Correlation Between Community Bankers and First Hawaiian
Can any of the company-specific risk be diversified away by investing in both Community Bankers and First Hawaiian at the same time? Although using a correlation coefficient on its own may not help to predict future stock returns, this module helps to understand the diversifiable risk of combining Community Bankers and First Hawaiian into the same portfolio, which is an essential part of the fundamental portfolio management process.

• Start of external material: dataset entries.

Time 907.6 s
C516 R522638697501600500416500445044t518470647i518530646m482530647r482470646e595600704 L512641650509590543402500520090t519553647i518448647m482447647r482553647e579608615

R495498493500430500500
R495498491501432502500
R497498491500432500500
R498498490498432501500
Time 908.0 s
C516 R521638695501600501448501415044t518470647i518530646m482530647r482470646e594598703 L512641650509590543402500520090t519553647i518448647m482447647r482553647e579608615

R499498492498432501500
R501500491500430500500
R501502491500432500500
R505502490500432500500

By analyzing existing cross correlation between Community Bankers and First Hawaiian, you can compare the effects of market volatilities on Community Bankers and First Hawaiian and check how they will diversify away market risk if combined in the same portfolio for a given time horizon. You can also utilize pair trading strategies of matching a long position in Community Bankers with a short position of First Hawaiian. Check out your portfolio center. Please also check ongoing floating volatility patterns of Community Bankers and First Hawaiian.
Diversification Opportunities for Community Bankers and First Hawaiian
0.6 | Correlation Coefficient |
Poor diversification
The 3 months correlation between Community and First is 0.6. Overlapping area represents the amount of risk that can be diversified away by holding Community Bankers and First Hawaiian in the same portfolio, assuming nothing else is changed. The correlation between historical prices or returns on First Hawaiian and Community Bankers is a relative statistical measure of the degree to which these equity instruments tend to move together. The correlation coefficient measures the extent to which returns on Community Bankers are associated (or correlated) with First Hawaiian. Values of the correlation coefficient range from -1 to +1, where. The correlation of zero (0) is possible when the price movement of First Hawaiian has no effect on the direction of Community Bankers i.e., Community Bankers and First Hawaiian go up and down completely randomly.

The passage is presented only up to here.